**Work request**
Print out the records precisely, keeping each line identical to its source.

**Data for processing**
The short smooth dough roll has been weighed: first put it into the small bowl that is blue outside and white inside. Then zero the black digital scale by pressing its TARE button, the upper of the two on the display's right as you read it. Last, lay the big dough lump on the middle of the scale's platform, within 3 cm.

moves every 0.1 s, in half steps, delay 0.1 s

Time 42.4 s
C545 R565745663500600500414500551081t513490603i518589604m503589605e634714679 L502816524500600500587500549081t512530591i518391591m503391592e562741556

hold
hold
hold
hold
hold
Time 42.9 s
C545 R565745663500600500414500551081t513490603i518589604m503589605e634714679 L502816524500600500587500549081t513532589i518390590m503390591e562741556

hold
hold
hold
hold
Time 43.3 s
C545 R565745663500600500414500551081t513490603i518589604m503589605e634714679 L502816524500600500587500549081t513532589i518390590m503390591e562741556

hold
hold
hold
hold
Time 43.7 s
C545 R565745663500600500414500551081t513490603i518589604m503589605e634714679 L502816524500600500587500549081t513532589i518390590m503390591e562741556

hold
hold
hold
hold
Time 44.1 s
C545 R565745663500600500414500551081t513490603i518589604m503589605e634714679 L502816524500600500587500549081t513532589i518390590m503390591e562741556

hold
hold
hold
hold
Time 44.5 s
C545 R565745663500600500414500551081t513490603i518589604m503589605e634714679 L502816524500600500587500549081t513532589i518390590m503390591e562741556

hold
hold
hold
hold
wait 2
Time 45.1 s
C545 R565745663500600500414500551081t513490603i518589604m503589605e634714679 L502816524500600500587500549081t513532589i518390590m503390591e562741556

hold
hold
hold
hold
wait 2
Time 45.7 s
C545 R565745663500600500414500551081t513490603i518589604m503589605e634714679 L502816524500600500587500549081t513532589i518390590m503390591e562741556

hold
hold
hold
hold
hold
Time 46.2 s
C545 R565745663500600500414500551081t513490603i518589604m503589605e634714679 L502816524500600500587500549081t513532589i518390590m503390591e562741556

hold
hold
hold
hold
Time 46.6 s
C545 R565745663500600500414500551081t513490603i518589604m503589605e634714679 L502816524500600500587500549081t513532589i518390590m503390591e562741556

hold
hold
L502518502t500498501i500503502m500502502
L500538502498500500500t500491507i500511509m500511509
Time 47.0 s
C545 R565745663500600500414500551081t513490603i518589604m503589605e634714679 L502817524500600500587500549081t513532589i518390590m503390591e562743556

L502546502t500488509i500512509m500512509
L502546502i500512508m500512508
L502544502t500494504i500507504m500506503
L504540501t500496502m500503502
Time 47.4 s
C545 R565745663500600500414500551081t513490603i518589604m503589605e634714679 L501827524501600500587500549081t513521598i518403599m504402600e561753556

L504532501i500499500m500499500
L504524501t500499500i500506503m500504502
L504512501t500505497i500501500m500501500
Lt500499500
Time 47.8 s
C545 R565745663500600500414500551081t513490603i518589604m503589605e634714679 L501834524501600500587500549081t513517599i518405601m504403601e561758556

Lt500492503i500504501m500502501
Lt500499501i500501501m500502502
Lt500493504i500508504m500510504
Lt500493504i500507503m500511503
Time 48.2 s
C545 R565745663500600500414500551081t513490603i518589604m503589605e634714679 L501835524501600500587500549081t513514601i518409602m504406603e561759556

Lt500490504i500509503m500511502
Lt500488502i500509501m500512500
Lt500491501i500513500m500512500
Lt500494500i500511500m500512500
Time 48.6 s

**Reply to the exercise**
The short smooth dough roll has been weighed: first put it into the small bowl that is blue outside and white inside. Then zero the black digital scale by pressing its TARE button, the upper of the two on the display's right as you read it. Last, lay the big dough lump on the middle of the scale's platform, within 3 cm.

moves every 0.1 s, in half steps, delay 0.1 s

Time 42.4 s
C545 R565745663500600500414500551081t513490603i518589604m503589605e634714679 L502816524500600500587500549081t512530591i518391591m503391592e562741556

hold
hold
hold
hold
hold
Time 42.9 s
C545 R565745663500600500414500551081t513490603i518589604m503589605e634714679 L502816524500600500587500549081t513532589i518390590m503390591e562741556

hold
hold
hold
hold
Time 43.3 s
C545 R565745663500600500414500551081t513490603i518589604m503589605e634714679 L502816524500600500587500549081t513532589i518390590m503390591e562741556

hold
hold
hold
hold
Time 43.7 s
C545 R565745663500600500414500551081t513490603i518589604m503589605e634714679 L502816524500600500587500549081t513532589i518390590m503390591e562741556

hold
hold
hold
hold
Time 44.1 s
C545 R565745663500600500414500551081t513490603i518589604m503589605e634714679 L502816524500600500587500549081t513532589i518390590m503390591e562741556

hold
hold
hold
hold
Time 44.5 s
C545 R565745663500600500414500551081t513490603i518589604m503589605e634714679 L502816524500600500587500549081t513532589i518390590m503390591e562741556

hold
hold
hold
hold
wait 2
Time 45.1 s
C545 R565745663500600500414500551081t513490603i518589604m503589605e634714679 L502816524500600500587500549081t513532589i518390590m503390591e562741556

hold
hold
hold
hold
wait 2
Time 45.7 s
C545 R565745663500600500414500551081t513490603i518589604m503589605e634714679 L502816524500600500587500549081t513532589i518390590m503390591e562741556

hold
hold
hold
hold
hold
Time 46.2 s
C545 R565745663500600500414500551081t513490603i518589604m503589605e634714679 L502816524500600500587500549081t513532589i518390590m503390591e562741556

hold
hold
hold
hold
Time 46.6 s
C545 R565745663500600500414500551081t513490603i518589604m503589605e634714679 L502816524500600500587500549081t513532589i518390590m503390591e562741556

hold
hold
L502518502t500498501i500503502m500502502
L500538502498500500500t500491507i500511509m500511509
Time 47.0 s
C545 R565745663500600500414500551081t513490603i518589604m503589605e634714679 L502817524500600500587500549081t513532589i518390590m503390591e562743556

L502546502t500488509i500512509m500512509
L502546502i500512508m500512508
L502544502t500494504i500507504m500506503
L504540501t500496502m500503502
Time 47.4 s
C545 R565745663500600500414500551081t513490603i518589604m503589605e634714679 L501827524501600500587500549081t513521598i518403599m504402600e561753556

L504532501i500499500m500499500
L504524501t500499500i500506503m500504502
L504512501t500505497i500501500m500501500
Lt500499500
Time 47.8 s
C545 R565745663500600500414500551081t513490603i518589604m503589605e634714679 L501834524501600500587500549081t513517599i518405601m504403601e561758556

Lt500492503i500504501m500502501
Lt500499501i500501501m500502502
Lt500493504i500508504m500510504
Lt500493504i500507503m500511503
Time 48.2 s
C545 R565745663500600500414500551081t513490603i518589604m503589605e634714679 L501835524501600500587500549081t513514601i518409602m504406603e561759556

Lt500490504i500509503m500511502
Lt500488502i500509501m500512500
Lt500491501i500513500m500512500
Lt500494500i500511500m500512500
Time 48.6 s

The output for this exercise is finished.